Opinião

O tesouro da memória da CIA

Elio Gaspari
Em setembro do ano passado a Central Intelligence Agency colocou na rede um tesouro com cerca de 2.500 documentos com as sinopses diárias que eram entregues de manhã ao presidente dos Estados Unidos entre 1961 e 1969. Coisa que só a democracia americana é capaz de fazer, pois a brasileira até hoje escamoteia análises que eram mandadas semanalmente pelo Serviço Nacional de Informações aos generais-presidentes.

As sinopses da CIA enviadas ao presidente John Kennedy entre 1961 e 1963 têm um máximo de cinco páginas, com vinte tópicos. Com a posse de Lyndon Johnson, que não gostava de lê-las, elas encolheram e às vezes cabiam numa só folha. No material liberado ainda há trechos embargados, escondendo uns 10% do conjunto.
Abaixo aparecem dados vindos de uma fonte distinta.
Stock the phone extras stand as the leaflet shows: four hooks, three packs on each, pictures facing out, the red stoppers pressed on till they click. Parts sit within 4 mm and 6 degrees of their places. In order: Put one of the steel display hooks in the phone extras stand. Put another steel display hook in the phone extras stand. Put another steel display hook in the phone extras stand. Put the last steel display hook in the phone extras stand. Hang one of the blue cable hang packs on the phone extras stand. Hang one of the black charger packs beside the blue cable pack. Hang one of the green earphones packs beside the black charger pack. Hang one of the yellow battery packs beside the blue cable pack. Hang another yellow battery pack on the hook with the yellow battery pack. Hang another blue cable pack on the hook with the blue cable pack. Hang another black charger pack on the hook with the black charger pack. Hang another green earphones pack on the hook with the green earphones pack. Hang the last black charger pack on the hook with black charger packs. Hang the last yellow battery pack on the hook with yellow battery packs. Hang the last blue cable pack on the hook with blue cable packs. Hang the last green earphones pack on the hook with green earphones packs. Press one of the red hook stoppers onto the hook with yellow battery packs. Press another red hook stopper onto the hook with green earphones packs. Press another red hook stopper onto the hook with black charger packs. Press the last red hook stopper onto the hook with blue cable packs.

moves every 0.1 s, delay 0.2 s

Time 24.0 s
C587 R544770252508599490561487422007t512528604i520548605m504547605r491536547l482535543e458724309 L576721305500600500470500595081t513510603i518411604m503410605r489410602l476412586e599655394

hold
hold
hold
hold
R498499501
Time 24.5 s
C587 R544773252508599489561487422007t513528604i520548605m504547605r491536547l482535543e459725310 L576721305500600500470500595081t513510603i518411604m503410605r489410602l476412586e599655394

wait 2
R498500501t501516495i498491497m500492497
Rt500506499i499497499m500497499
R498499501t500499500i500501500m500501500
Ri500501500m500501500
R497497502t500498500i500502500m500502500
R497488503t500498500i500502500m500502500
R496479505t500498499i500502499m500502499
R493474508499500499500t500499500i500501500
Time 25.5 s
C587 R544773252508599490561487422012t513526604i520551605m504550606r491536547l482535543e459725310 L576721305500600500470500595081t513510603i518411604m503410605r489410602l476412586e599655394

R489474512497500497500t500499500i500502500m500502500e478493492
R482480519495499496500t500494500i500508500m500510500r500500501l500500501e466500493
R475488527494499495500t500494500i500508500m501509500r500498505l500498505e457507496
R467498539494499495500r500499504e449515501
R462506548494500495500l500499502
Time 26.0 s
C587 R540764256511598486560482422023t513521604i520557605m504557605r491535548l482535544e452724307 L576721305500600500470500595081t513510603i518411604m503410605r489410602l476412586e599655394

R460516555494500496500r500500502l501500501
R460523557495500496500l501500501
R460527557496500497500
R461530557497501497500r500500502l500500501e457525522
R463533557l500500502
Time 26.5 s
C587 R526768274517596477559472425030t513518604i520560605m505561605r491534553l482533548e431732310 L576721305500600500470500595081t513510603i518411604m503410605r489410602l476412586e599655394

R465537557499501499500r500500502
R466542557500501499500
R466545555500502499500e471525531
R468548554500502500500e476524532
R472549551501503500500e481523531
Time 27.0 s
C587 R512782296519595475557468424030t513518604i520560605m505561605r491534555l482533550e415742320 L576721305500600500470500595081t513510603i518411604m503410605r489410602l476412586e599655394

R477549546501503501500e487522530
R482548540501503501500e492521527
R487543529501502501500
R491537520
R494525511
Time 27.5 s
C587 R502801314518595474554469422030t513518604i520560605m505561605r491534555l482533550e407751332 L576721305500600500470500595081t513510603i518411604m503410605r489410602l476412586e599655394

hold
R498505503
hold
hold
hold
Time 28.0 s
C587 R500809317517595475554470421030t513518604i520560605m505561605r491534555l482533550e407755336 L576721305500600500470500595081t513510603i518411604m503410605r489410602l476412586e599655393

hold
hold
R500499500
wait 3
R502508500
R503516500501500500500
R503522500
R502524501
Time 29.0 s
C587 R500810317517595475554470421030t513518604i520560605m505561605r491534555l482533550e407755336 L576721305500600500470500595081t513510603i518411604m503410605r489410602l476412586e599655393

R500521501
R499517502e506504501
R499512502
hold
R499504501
Lendo esses papéis vai-se à alma do governo americano durante a Guerra Fria, sobretudo com o Vietnã. As sinopses não refletem tudo o que a CIA informava, mas apenas o que dizia ao presidente naquela hora. Em relação ao Brasil, tomando-se como amostra apenas essas sinopses, a CIA forçava a barra e, num caso, mentiu.

Em 1961, diante da inesperada renúncia do presidente Jânio Quadros, ela deu de barato que o vice-presidente João Goulart, "fortemente esquerdista", deveria ser o sucessor de Jânio. Três dias depois da renúncia, com o país correndo o risco de ter uma guerra civil, ela informou a Kennedy que os dispositivos da Constituição eram "complicados". Não podiam ser mais claros: assumiria o vice. Na primeira hora a CIA parecia torcer para que o veto dos ministros militares a Jango prevalecesse.

Os tópicos são secos, com pouquíssimos momentos de humor. Um deles, do dia 2 de março de 1967, conta em quinze linhas o encontro do general Vernon Walters, adido militar no Brasil, com o presidente Castello Branco, que deixaria o governo duas semanas depois. Castello elogiou o marechal Arthur da Costa e Silva, seu sucessor, e Walters contou-lhes algumas piadas que rondavam a figura de "seu" Arthur. O cabeça-chata Castello riu de uma delas, segundo a qual depois de ter sido presidido por três anos por um presidente sem pescoço, o Brasil seria governado por outro sem cabeça. A CIA sempre temeu que Costa e Silva levasse a vaca para o brejo. (Outra piada dizia que o marechal mobilizara o Exército para descobrir quem roubara sua biblioteca, pois não acabara de colorir o segundo volume.)

Às vezes a CIA errava no curto prazo, mas era profética. Em fevereiro de 1966, numa rara análise alentada, listou três dirigentes chineses com possibilidades de vir a governar a China depois de Mao Zedong. O primeiro era o presidente Liu Shao Shi. Depois vinha o primeiro-ministro Zhou en Lai. Estourou a Revolução Cultural, Liu foi para a cadeia e morreu em circunstâncias lastimáveis, Zhou foi escanteado e o terceiro viu-se transformado em operário numa pequena cidade. Seu filho, jogado de uma janela, ficou paralítico.

Chamava-se Deng Xiao Ping, deu a volta por cima e depois da morte de Mao, em 1976, construiu a nova China.

Serviço: "The Collection of Presidential Briefing Products from 1961 to 1969" está na rede.